縦の物を横にもしない
- 意味
- 非常にめんどうくさがりやで、ほんの少しの手間すら惜しんで動こうとしないこと。
用例
何もしようとしない人の様子や、極端に無精な態度を非難・皮肉する場面で使われます。
- 彼は休日になると縦の物を横にもしないほどの無精ぶりで、一日中ソファから動かない。
- あの人は目の前にリモコンがあっても、他の人にやらせようとする。縦の物を横にもしないとはこのことだ。
- いくら疲れてるとはいえ、縦の物を横にもしない態度では家事を分担しているとは言えないよ。
このように、動作の少なさや、ものぐさな態度を極端に表す際に使います。誇張表現としてのユーモアを含んで使われることもあります。
注意点
この表現はかなり強い意味合いを持つため、直接的に誰かに言うと、侮辱や不快感を与える可能性があります。特に相手が無精であることを指摘するような場合は、冗談めかした口調で用いる、あるいは自虐的に使うなどの工夫が必要です。
また、比喩表現であることを理解していないと、文字通りの意味に取られてしまうこともあるため、文脈やトーンによって意図を明確にする必要があります。
背景
「縦の物を横にもしない」という言い回しは、古くから使われてきた日本語の慣用句で、「ちょっとした手間を惜しむほど動かないさま」を誇張して表現しています。縦になっているものを、ただ横にするだけという、ごくわずかな動作すら行おうとしないというところから、極端な怠け者・無精者の象徴として用いられるようになりました。
このような表現は、江戸時代の滑稽本や落語など、庶民生活の怠けぶりや横着さを面白おかしく描く文芸にも登場しており、日本人の「働き者」を理想とする価値観の裏返しとして存在していたと言えます。つまり、「働かないこと」や「怠けること」は本来恥とされるものだったため、それを戯画的に取り上げることで、笑いとともに皮肉を利かせた文化が育まれてきたのです。

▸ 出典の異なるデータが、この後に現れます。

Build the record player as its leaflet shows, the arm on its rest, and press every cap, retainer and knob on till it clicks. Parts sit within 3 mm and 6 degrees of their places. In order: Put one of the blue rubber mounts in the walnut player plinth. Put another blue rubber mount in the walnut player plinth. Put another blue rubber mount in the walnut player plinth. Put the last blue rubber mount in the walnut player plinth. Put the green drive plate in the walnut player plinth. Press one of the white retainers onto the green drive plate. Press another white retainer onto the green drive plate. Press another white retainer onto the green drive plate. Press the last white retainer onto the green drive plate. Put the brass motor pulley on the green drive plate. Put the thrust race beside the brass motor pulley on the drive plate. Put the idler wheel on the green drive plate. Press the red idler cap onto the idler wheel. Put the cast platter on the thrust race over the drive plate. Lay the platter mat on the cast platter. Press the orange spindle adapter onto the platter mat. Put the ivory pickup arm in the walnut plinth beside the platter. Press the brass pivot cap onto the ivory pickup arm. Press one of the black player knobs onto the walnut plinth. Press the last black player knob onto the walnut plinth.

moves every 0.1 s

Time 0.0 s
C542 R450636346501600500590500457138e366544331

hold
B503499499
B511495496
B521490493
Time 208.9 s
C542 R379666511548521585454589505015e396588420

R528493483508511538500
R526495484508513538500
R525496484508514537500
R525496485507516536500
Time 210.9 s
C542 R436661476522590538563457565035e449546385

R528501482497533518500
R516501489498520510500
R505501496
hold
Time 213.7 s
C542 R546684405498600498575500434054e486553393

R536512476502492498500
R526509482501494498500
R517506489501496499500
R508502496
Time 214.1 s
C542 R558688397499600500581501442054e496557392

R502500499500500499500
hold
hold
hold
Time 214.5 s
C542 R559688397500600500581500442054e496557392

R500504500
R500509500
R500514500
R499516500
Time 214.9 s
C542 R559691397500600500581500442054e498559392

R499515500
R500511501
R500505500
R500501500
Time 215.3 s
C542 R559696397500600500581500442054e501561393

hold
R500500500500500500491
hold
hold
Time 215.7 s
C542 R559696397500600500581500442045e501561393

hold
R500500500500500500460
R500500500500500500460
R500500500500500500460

現代においても、特に家庭内や職場などで「何もしたがらない人」を形容する際に使われることがあり、いまだに生きた表現として定着しています。
まとめ
「縦の物を横にもしない」という言葉は、怠け者の象徴として用いられ、わずかな動作さえも惜しむような極端な無精を皮肉る表現です。その誇張されたイメージは、聞き手に強烈な印象を与え、怠惰な態度を軽妙に、あるいは厳しく批判する場面で効果を発揮します。
この言葉の背景には、日本人が勤勉を尊ぶ文化のなかで、「怠けること」を戯画的に描く風土がありました。そのため、この表現には単なる侮蔑ではなく、どこか笑いを誘う側面も含まれています。
しかしながら、使用には注意が必要です。特に人間関係においては、過度に相手を非難するトーンで使うと誤解や反発を生む恐れがあります。軽い冗談として使うか、自分に対して用いることで、場を和ませながら意図を伝えることができるでしょう。
時代が変わっても、「何もしない」ことへの風刺として、「縦の物を横にもしない」という言い回しは、今後もさまざまな場面で使われ続けるに違いありません。